И Нестору стало тошно. Он отставил остывший кофе, взял баллоны для газировки, сунул ноги в туфли и вышел за порог.

Улица Руту как никогда оправдывала своё название. Было утро, густые тени ещё не выцвели на солнце, только-только поднявшимся над дальними крышами, по стадиону бегали трусцой, за чем с интересом наблюдала пара бродячих псов, так и не решивших – то ли облаять физкультурников, то ли бежать дальше по своим собачьим делам.

Нестор закурил и побрёл к проспекту.

Хорошо было предкам, у которых бытие определяло сознание. А в самых простых случаях даже не бытие – слишком уж сложно, а самый что ни на есть посконный быт. Быт определял сознание: семь слоников на комоде, одеколон «Шипр» и лосьон «Огуречный». Но случилось то, что случилось, и говорить о бытии стало так же неудобно, как астроному оперировать геоцентрической системой. История раньше и походила на такую систему, опираясь исключительно на прошлое, что требовало вводить бесконечные эпициклы.

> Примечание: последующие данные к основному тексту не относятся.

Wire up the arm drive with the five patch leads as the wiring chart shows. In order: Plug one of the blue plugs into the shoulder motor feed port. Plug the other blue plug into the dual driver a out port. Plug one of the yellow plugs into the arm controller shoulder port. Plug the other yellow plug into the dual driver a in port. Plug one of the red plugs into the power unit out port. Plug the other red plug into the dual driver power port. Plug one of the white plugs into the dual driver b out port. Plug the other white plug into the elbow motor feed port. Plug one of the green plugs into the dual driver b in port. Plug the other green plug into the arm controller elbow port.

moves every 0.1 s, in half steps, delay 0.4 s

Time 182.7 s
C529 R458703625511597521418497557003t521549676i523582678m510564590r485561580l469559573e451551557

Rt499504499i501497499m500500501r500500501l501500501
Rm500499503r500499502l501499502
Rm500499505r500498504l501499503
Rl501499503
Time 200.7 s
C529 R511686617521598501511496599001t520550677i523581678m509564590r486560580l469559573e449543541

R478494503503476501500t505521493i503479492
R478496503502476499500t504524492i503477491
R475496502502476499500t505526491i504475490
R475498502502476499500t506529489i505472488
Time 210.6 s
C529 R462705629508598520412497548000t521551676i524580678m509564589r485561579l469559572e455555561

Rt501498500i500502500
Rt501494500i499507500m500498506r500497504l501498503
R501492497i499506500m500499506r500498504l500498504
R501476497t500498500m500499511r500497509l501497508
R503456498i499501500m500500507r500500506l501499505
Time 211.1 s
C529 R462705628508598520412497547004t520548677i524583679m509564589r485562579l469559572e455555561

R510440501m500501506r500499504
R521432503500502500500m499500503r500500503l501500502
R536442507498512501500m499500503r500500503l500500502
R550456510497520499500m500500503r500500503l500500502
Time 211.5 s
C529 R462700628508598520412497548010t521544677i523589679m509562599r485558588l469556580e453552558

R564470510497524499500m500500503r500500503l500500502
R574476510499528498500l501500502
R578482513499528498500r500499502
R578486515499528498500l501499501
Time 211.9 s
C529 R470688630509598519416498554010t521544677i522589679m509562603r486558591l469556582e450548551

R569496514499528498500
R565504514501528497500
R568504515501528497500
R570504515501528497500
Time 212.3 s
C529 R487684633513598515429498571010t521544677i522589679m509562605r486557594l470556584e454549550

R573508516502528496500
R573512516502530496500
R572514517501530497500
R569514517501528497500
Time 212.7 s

Здесь так, а вот здесь совсем не так. И человечество не замечало, что…

Размышления о человечестве прервал пронзительный свисток. Нестор не сразу понял к чему это, к кому это, по инерции продумав ещё пару мыслишек на тему судеб человечества, а заодно сделав пару шагов по «зебре». Светофор пылал красным. Новенький «Икарус» с гармошкой урчал двигателем, а за стеклом водитель со шведской бородкой качал головой.

– Гражданин, – позвал стоящий на той стороне перехода гаишник, – подойдите сюда, пожалуйста.

– Пожалуйста, – сказал Нестор. До него ещё не дошло, что именно случилось, а точнее – могло случиться.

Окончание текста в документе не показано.